Often one is well served by a readiness to revise one’s view of other people’s work. I have since early on had a dismissive attitude to the philosophy of Simon Blackburn, partly due to his contribution to a meta-ethical conversation that I as a student found dreary, and partly due to his negative review of Iris Murdoch’s Metaphysics as a Guide to Morals – a book I continue to find important. Recently, however, I came across one of his ideas in a context outside philosophy – in a popular book by the Swedish historian Sverker Sörlin – and was forced to reconsider.
Sörlin’s book is about the ideal of education/formation (German Bildung, or Swedish bildning)) that is distinctive to the Swedish workers’ movements of the 20th century, and has contributed to consolidating Swedish democracy in times of rapid industrialization, urbanization, modernization and social change. His proposition is that the bottom-up, democratic learning practices and easy access to non-formal education of this tradition provide a strong antidote to the range of contemporary phenomena that have been labeled post-truth. This potential has to do with its respectful, egalitarian atmosphere of communal learning, where ethical and epistemic strivings come together.
This is where Blackburn comes in. In the first pages of his book Being Good: A Short Introduction to Ethics Blackburn introduces the notion of a “moral or ethical environment”. We all live in this kind of environment and it determines what we find valuable, worthy, admirable, how we treat others and what kind of treatment we are ready to accept, our emotional responses of guilt, shame, pride, anger, gratitude and forgiveness.

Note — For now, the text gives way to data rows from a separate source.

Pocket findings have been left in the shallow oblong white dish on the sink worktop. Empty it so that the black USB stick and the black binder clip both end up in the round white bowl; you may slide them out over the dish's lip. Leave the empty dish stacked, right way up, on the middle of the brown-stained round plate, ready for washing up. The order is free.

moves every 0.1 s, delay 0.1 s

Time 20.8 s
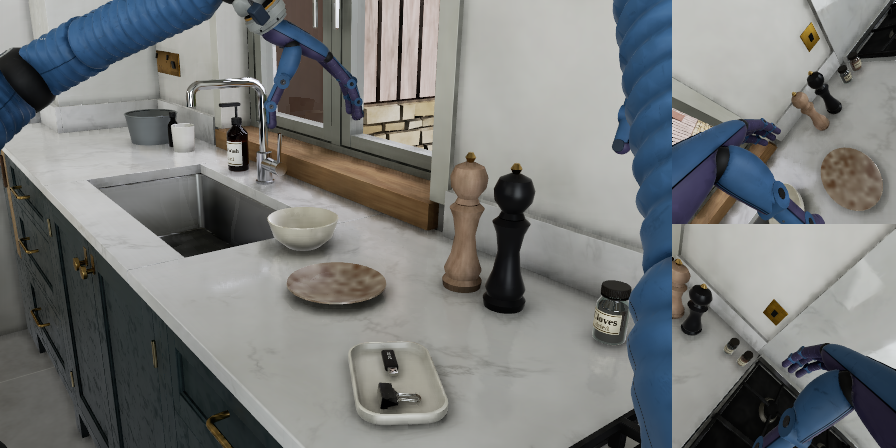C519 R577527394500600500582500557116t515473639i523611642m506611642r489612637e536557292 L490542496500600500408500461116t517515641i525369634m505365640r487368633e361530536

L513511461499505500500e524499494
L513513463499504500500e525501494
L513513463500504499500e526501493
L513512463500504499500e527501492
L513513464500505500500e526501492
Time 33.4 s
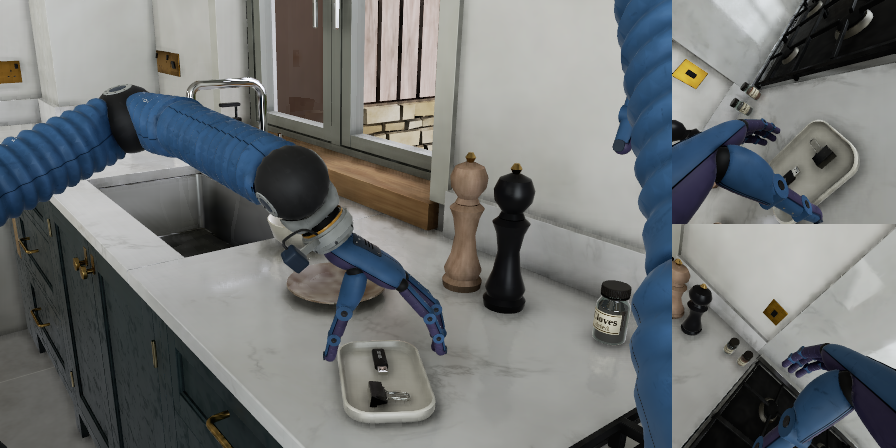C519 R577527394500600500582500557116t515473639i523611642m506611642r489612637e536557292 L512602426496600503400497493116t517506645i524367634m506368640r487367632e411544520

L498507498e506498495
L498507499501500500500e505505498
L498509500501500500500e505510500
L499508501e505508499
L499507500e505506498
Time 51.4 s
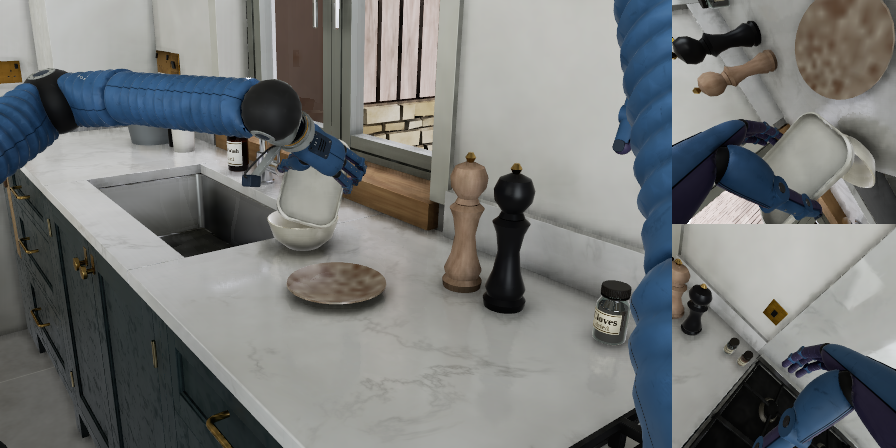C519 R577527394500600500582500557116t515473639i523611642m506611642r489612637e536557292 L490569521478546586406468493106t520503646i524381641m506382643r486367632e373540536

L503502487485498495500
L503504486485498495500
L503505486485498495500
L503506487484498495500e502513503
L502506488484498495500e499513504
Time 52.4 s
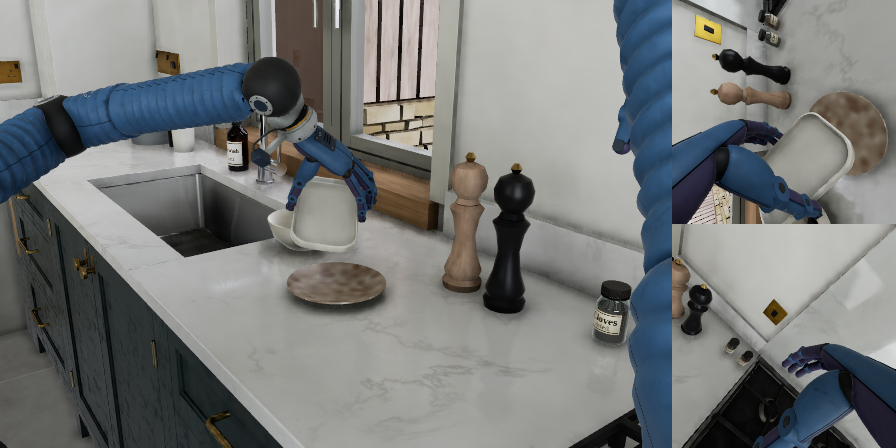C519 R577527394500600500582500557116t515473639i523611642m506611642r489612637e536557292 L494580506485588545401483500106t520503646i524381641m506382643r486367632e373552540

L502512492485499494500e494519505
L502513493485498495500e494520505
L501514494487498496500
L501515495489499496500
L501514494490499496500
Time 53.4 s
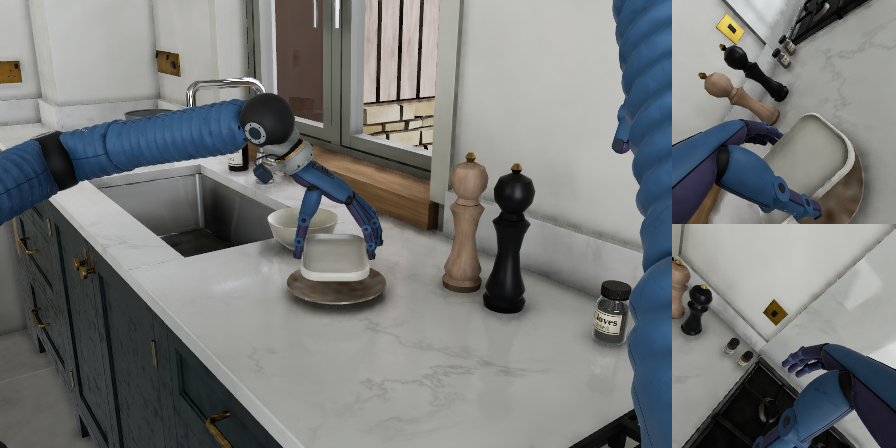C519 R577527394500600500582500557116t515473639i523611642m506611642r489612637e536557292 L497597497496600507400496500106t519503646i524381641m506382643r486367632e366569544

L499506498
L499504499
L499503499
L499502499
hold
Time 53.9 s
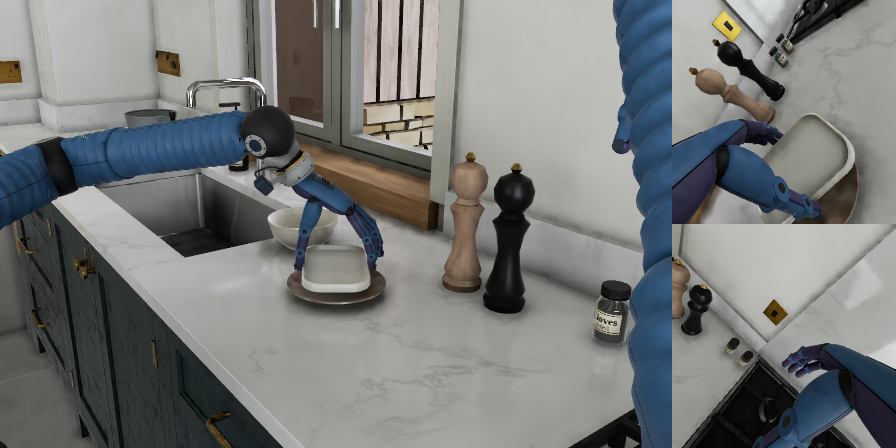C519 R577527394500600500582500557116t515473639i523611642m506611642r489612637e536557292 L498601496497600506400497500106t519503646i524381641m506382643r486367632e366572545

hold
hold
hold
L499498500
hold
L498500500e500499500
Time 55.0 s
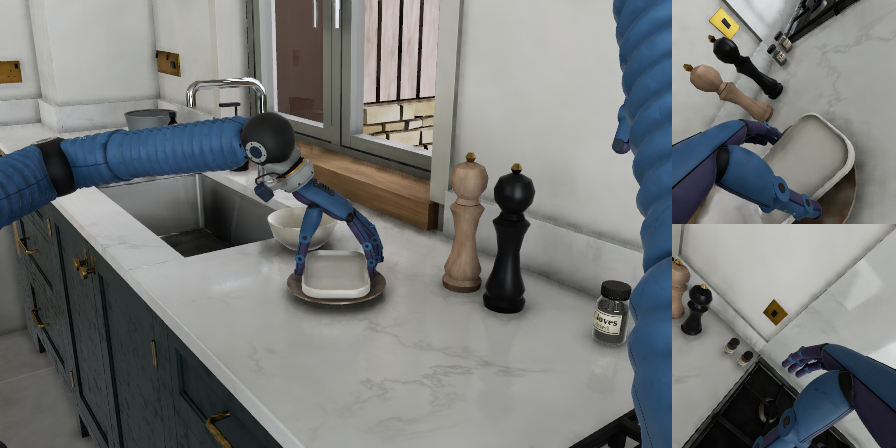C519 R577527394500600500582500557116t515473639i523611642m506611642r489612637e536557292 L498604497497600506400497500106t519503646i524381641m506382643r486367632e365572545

It should be clear from this characterization that ethical environments are various, and that they are historically conditioned. People can thrive under very different ethical conditions just as they can live well in rather different natural and physical conditions. But just like our natural environment, our ethical environment can be spoiled or destroyed through our own actions. We can cause it to change in ways that make it uninhabitable for humans or make habitation increasingly difficult.
The analogy with our natural environment is brilliant in its pedagogical simplicity, because it brings forth the malleability of ethical forms of life, as well as their limits. Just like in the case of natural environments, we can debate and disagree over the significance of specific changes. Is local deforestation destroying the natural environment or just changing it? Is aggressive internet trolling damaging our moral environment or just changing it? We can all see that there are some points where change turns into destruction, and we can come together to vent our understanding of what is going on.
Sörlin borrows the idea of an ethical environment to talk about the current polarization of Western societies and to air a familiar concern about ongoing changes in moral standards.
For my own part, I find the idea helpful for my current work on the change of communal moral frameworks, norms, virtues, and values. It helps me to tune in to the dynamic relationship between universality and change in moral life. It does this in a way that seems equally useful for me as a moral philosopher, for the historian writing to a non-academic audience, the student reading up on relativism, the teacher dealing with cultural conflict among students, or the religious community renegotiating its dogmas due to internal and externa pressures.
It has this power because it works with an analogy which is easy to understand and easy to reflect upon for anyone sharing our contemporary everyday knowledge of threats to our natural environment. It is easy to apply to a variety of local ethical environments that may seem to be going awry. It invites attention to details and context, and mobilizes both casual and more specialized knowledge about these environments: kinds of knowledge that are not the prerogative of the moral philosopher.
Thus, Blackburn appears here, not just as another philosopher who writes about ethics to the public, but also a philosopher who seeks to help people to make use of their own complex and rich ethical knowledge and contextual understanding.
Nora Hämäläinen
References:
Simon Blackburn. 2003. Being Good: A Short Introduction to Ethics, 2nd Edition. New York: Oxford University Press.
Sverker Sörlin. 2019. Till bildningens försvar : Den svåra konsten att veta tillsammans. Stockholm: Natur och kultur.